Market is expected on flattish note and likely to witness profit booking during the day - Nirmal Bang
US: Stocks slipped Thursday, as investor enthusiasm about a potential slowdown in interest-rate increases faded.
Asia: Shares in the Asia-Pacific inched higher as Japan’s core consumer price index for October rose 3.6% compared to a year ago, higher than expected and at the fastest pace in 40 years. The nation last saw the same level in February 1982, Refinitiv data.
India: After exhibiting lacklustre movement for a major part of the trading day on Thursday, the key benchmark indices weakened in late trade owing to selling pressure in auto, IT and HDFC twins. M
Market is expected on flattish note and likely to witness profit booking during the day.
Global Economy: The number of Americans filing new claims for unemployment benefits fell last week, showing widespread layoffs remain low despite a surge in technology-sector job cuts that has raised fears of an imminent recession. Initial claims for state unemployment benefits dropped 4,000 to a seasonally adjusted 222,000 for the week ended Nov. 12. Economists polled by Reuters had forecast 225,000 claims for the latest week.

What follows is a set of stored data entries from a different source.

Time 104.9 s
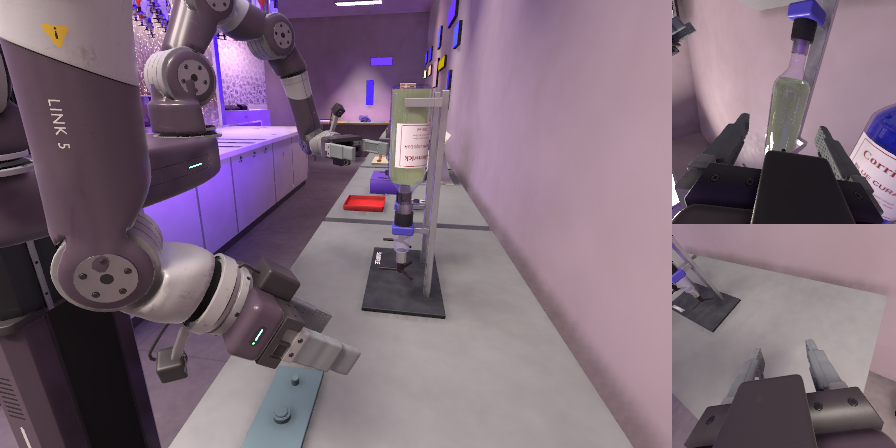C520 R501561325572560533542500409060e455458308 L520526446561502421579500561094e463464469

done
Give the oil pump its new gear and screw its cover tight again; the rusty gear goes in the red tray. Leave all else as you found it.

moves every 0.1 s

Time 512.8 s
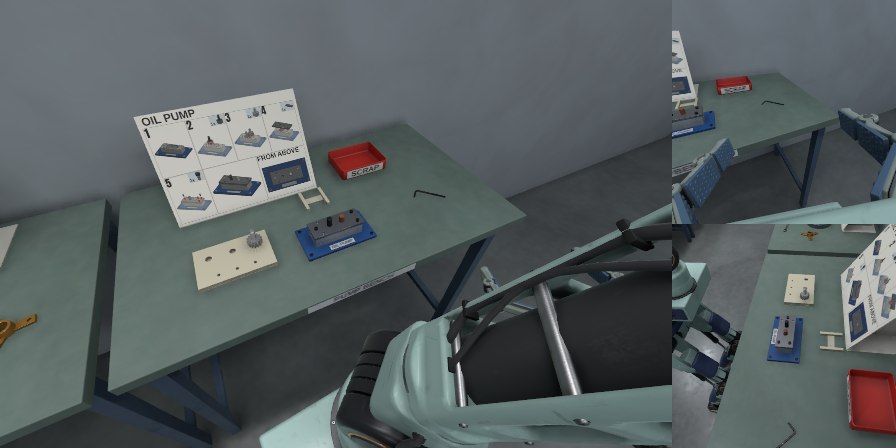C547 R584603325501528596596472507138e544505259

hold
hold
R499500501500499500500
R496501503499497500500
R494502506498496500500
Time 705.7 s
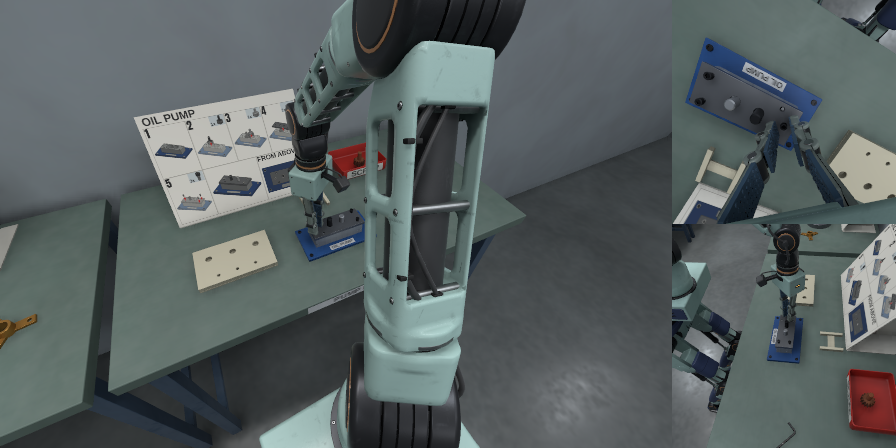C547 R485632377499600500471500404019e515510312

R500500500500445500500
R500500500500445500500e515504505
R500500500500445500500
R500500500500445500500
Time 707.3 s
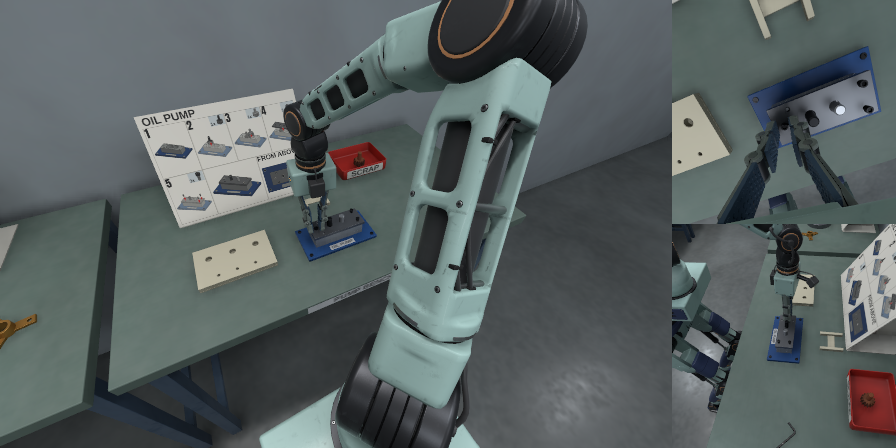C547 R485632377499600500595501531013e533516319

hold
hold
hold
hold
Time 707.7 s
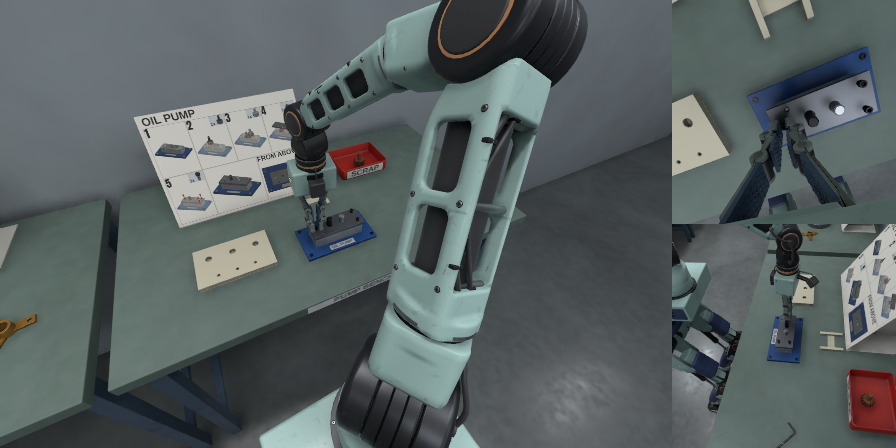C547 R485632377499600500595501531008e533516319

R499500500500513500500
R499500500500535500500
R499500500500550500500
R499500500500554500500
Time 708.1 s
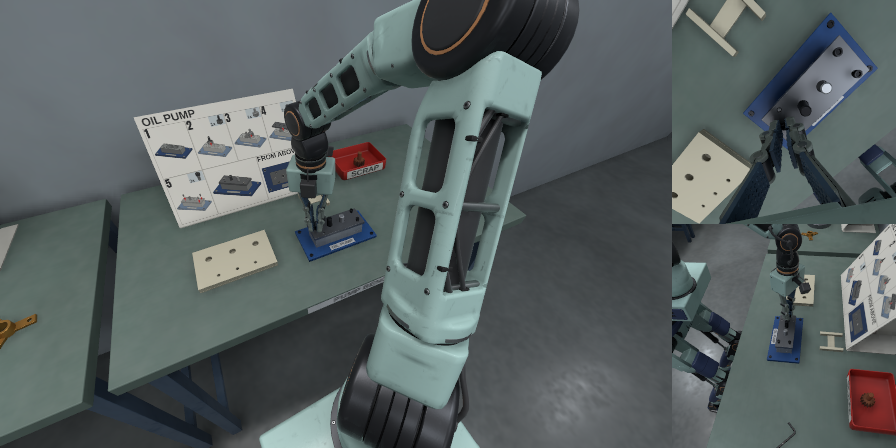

Japan's core consumer inflation accelerated to a 40-year high in October as a weak yen pushed up the cost of imported commodities, which were already surging due to global supply constraints. The nationwide core consumer price index (CPI), excludes volatile fresh food prices but includes energy, was 3.6% higher in October than a year earlier, versus a 3.5% rise expected by economists, and accelerating from the prior month's 3.0% annual gain
Commodities: Gold was headed for a weekly fall on Friday as the recent rally fizzled after several U.S. Federal Reserve officials suggested that interest rates would continue to rise, pouring cold water on market expectations that the U.S. central bank would pivot
Oil prices rose on Friday as the dollar slipped but were headed for hefty weekly losses on expectations there will be no let-up in sharp U.S. interest rate hikes and the prospect of weaker demand from top oil importer China amid rising COVID-19 cases.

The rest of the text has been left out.